PaReprop: Fast Parallelized Reversible Backpropagation

Abstract

The growing size of datasets and deep learning models has made faster and memory-efficient training crucial. Reversible transformers have recently been introduced as an exciting new method for extremely memory-efficient training, but they come with an additional computation overhead of activation re-computation in the backpropagation phase.

We present PaReprop, a fast Parallelized Reversible Backpropagation algorithm that parallelizes the additional activation re-computation overhead in reversible training with the gradient computation itself in backpropagation phase. We demonstrate the effectiveness of the proposed PaReprop algorithm through extensive benchmarking across model families (ViT, MViT, Swin and RoBERTa), data modalities (Vision & NLP), model sizes (from small to giant), and training batch sizes. Our empirical results show that PaReprop achieves up to 20% higher training throughput than vanilla reversible training, largely mitigating the theoretical overhead of 25% lower throughput from activation recomputation in reversible training.

Problem

Reversible Vision Transformers are a recently proposed class of memory-efficient models which utilize a reversible transformation (left) to reduce the memory footprint of the model. They were shown to be able to achieve equal performance to their non-reversible counterparts at equal parity.

Top throughputs of PaReprop on Swin Transformer.
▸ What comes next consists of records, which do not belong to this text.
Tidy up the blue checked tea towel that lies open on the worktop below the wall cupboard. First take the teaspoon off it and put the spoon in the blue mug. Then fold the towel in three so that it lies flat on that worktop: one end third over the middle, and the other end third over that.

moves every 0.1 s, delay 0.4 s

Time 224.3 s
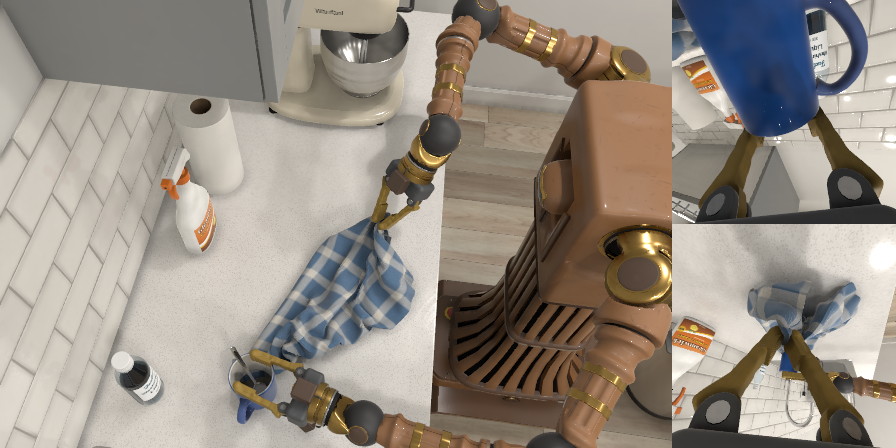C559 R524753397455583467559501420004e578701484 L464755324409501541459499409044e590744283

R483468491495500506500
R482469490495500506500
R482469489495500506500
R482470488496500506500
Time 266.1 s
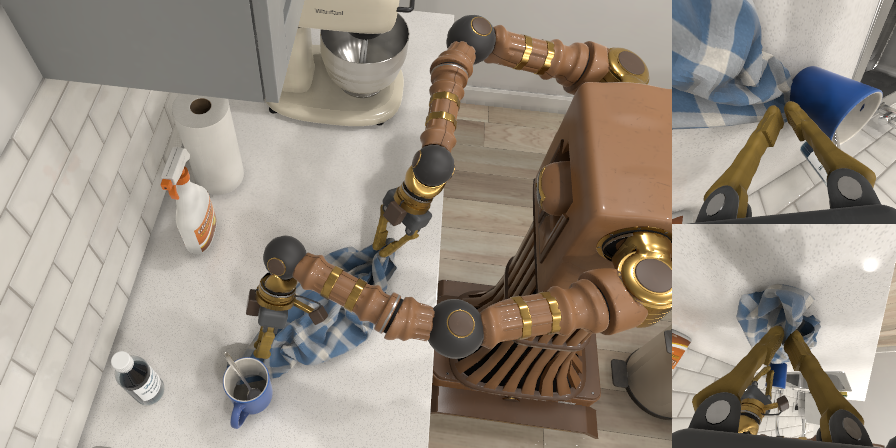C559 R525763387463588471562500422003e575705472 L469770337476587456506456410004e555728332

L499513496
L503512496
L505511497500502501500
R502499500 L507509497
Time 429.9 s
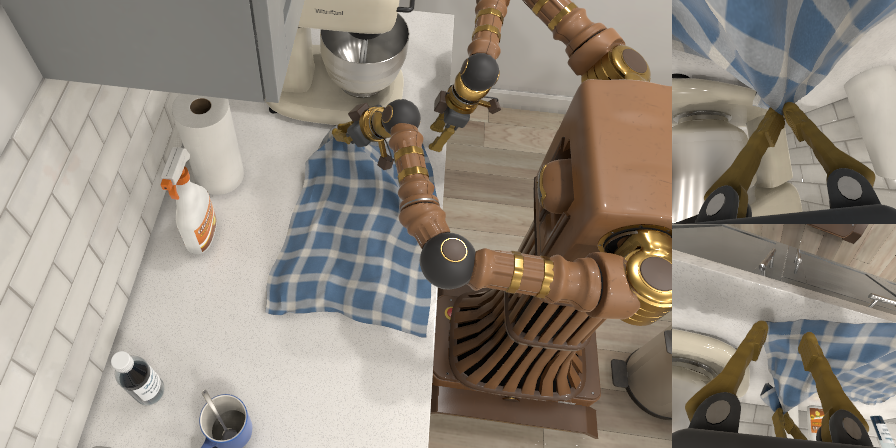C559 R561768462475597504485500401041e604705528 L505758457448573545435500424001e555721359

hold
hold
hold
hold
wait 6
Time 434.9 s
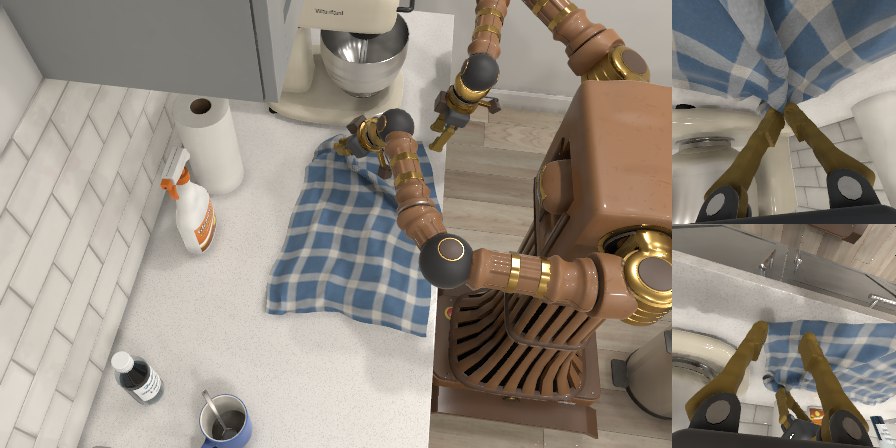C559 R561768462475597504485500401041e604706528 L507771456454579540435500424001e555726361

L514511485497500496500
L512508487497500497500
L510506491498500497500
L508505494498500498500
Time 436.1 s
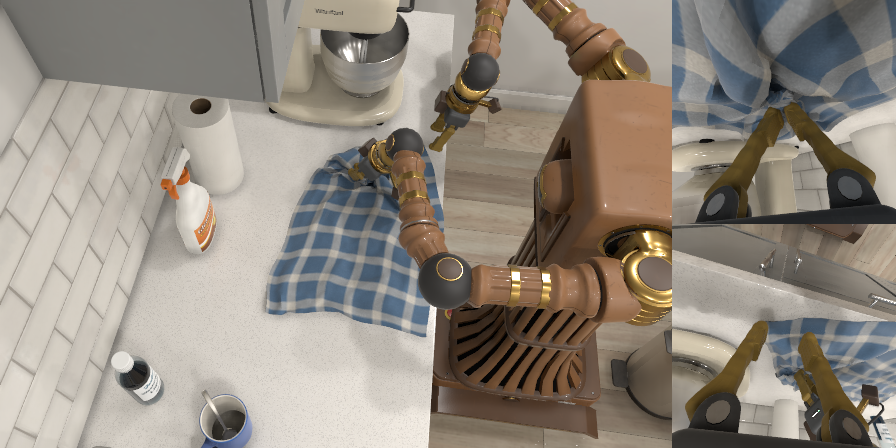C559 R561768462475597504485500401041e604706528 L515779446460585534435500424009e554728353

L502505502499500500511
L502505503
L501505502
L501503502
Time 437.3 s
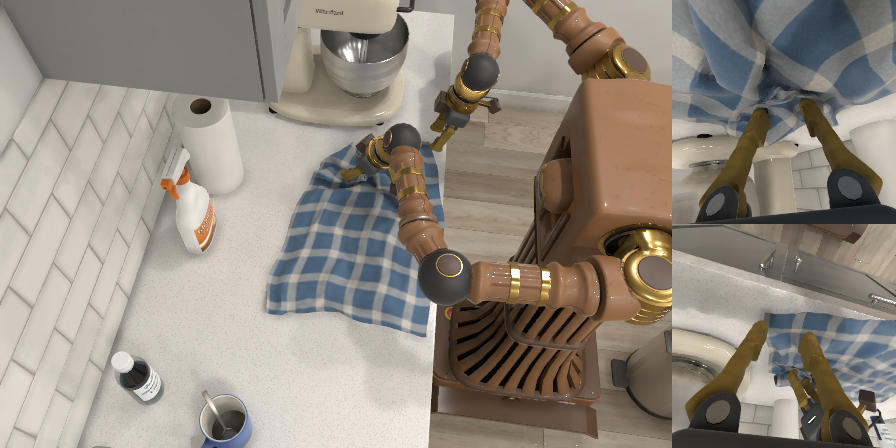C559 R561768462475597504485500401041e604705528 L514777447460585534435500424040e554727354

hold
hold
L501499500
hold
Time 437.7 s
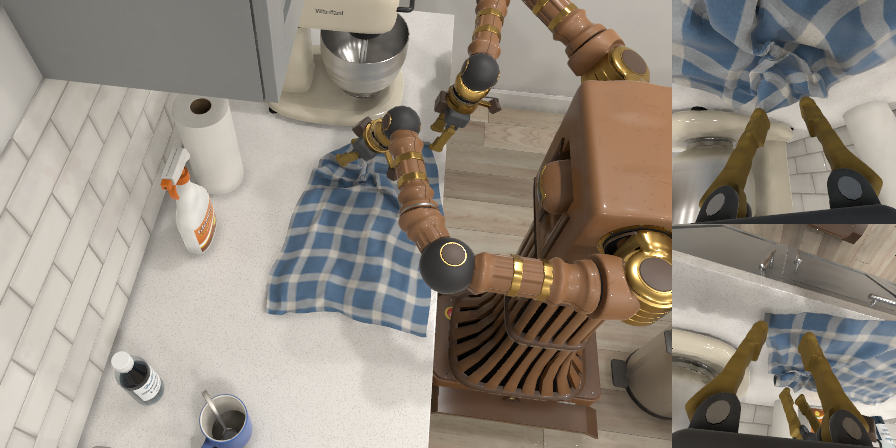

Illustration of the reversible transformation in NICE flow as proposed in Dinh et. al 2015 on the left, and an example of using it to create a Reversible Vision Transformer (RevViT) on the right as proposed in Mangalam et. al 2022.

Solution: PaReprop

Looking at the backpropagation in detail however reveals a key issue. The reversible transformation requires the activations to be recomputed in the backpropagation phase, which is a significant overhead. Crucially, there is no dependency between the block required to update the gradients and recompute the activations of the next block. This allows us to parallelize them at the same time, and theoretically speed up reversible backprop (Reprop) to be almost as fast as normal backprop.

GPipe style illustration of our PaReprop method compared to normal backpropagation and reversible backpropagation (Reprop). Notably, at a small memory increase, we are theoretically able to erase the overhead from the reversible recomputations.

Results

In practice, we find that our model works surprisingly well. PaReprop matches the throughput of Reprop for ViT models, while it greater improves on the hierarchical models. We hypothesize that their non-homogeneous nature is especially amenable to being sped up with parallelization.

We also compare the amount of memory used by all of the methods. Both are especially memory-efficient compared to traditional backprop, and the additional memory cost incurred by PaReprop is negligible to the overall savings.

Throughputs vs. Batch sizes for vision architectures. PaReprop does especially better for MViT and Swin.

Throughputs for vision architectures. PaReprop does especially better for MViT and Swin.

Plot of memory used by normal backprop and Reprop, PaReprop. Both use much less memory, but PaReprop's extra memory cost is negligible relatively.

PaReprop: Fast Parallelized Reversible Backpropagation

Transformers for Vision Workshop @ CVPR 2023 (Spotlight)

PaReprop achieves up to 20% training throughput gain without any change to the underlying computation and while still being extremely memory-efficient.